Binary Search: The Efficient Search Algorithm for Beginners¶

Have you ever played the “Guess the Number” game? For example, thinking of a number between 1 and 100, and someone guesses a number, and you just say “too big” or “too small”—they can quickly guess it. This process is actually the idea of binary search—each time narrowing down the range by half using the middle value to quickly locate the target.

What is Binary Search?¶

Binary Search (also called half-interval search) is an algorithm that quickly locates a target element in a sorted array. Its core idea is: by continuously comparing the middle element, the search range is “halved” until the target is found or determined to not exist.

Why do we need a sorted array?¶

Suppose the array is unsorted, like [3, 1, 4, 2, 5]. If someone guesses the middle number is 4, they can’t determine if the target is on the left or right (e.g., if the target is 1, 4 is larger than 1, but there are still 3 and 1 on the left that need to be compared). Only when the array is sorted can the middle element act as a “dividing point,” and the target can be directly determined to be on which side by comparing sizes.

Applicable Scenarios for Binary Search¶

Binary search is efficient but has clear application conditions and isn’t suitable for all scenarios:

1. Data must be sorted (ascending or descending order, ascending is most common).
2. Large data volume: When the data volume n is large (e.g., 10,000 elements), binary search is much more efficient than linear search (comparing one by one).
3. Static data: If data is frequently inserted, deleted, or modified, the cost of maintaining a sorted array is high, and the advantages of binary search will be offset.
4. Need for quick search: Suitable for scenarios of “once built, multiple queries” (e.g., dictionaries, configuration files).

Search Process Example¶

Take the array [1, 3, 5, 7, 9, 11, 13] as an example, and the target is to find 7:

1. Initial range: Left pointer left=0 (points to 1), right pointer right=6 (points to 13).
2. First middle value: mid = (0+6)//2 = 3 (the element at index 3 is 7? Wait, the array is [1(0), 3(1), 5(2), 7(3), 9(4), 11(5), 13(6)], so mid=3 is exactly 7! Found directly, return index 3.

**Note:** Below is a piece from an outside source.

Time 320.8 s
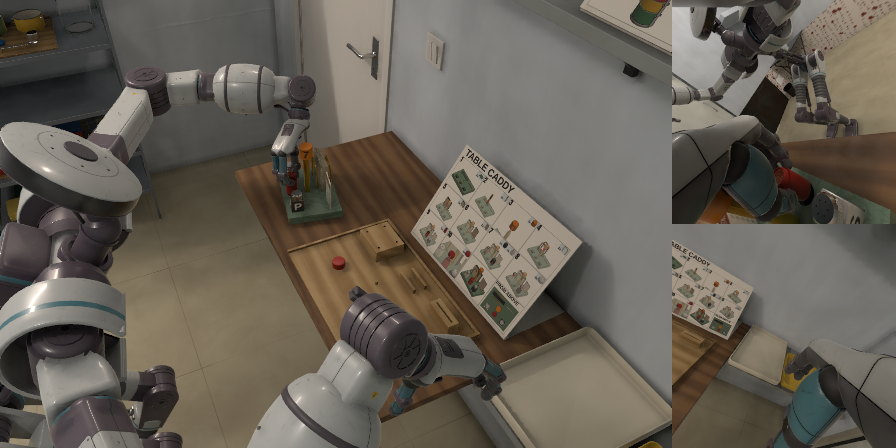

Another example finding 9:
- Initial left=0, right=6, mid=3 (element 7).
- Since 9 > 7, the target is in the right half, so left = mid + 1 = 4.
- New range: left=4, right=6, mid=(4+6)//2=5 (element 11).
- Since 9 < 11, the target is in the left half, so right = mid - 1 = 4.
- New range: left=4, right=4, mid=4 (element 9), target found, return index 4.

Code Implementation (Iterative Method)¶

Here’s a basic binary search function implemented in Python, suitable for beginners to reference directly:

def binary_search(nums, target):
    left = 0
    right = len(nums) - 1  # Initial right pointer points to the last element
    while left <= right:  # Valid range: left pointer <= right pointer
        mid = (left + right) // 2  # Calculate middle position (integer division)
        if nums[mid] == target:
            return mid  # Target found, return index
        elif nums[mid] < target:
            left = mid + 1  # Target is in the right half, move left pointer right
        else:
            right = mid - 1  # Target is in the left half, move right pointer left
    return -1  # Not found after traversal, return -1

Key Detail Explanations:¶

• Loop Condition: left <= right ensures that when the range is reduced to one element (left=right), the element is still checked for being the target.
• Middle Value Calculation: mid = (left + right) // 2 uses integer division in Python to automatically round down, ensuring the range is correctly narrowed.
• Boundary Handling: If the array is empty (len(nums)=0), return -1 directly. If the target does not exist, return -1 when left > right.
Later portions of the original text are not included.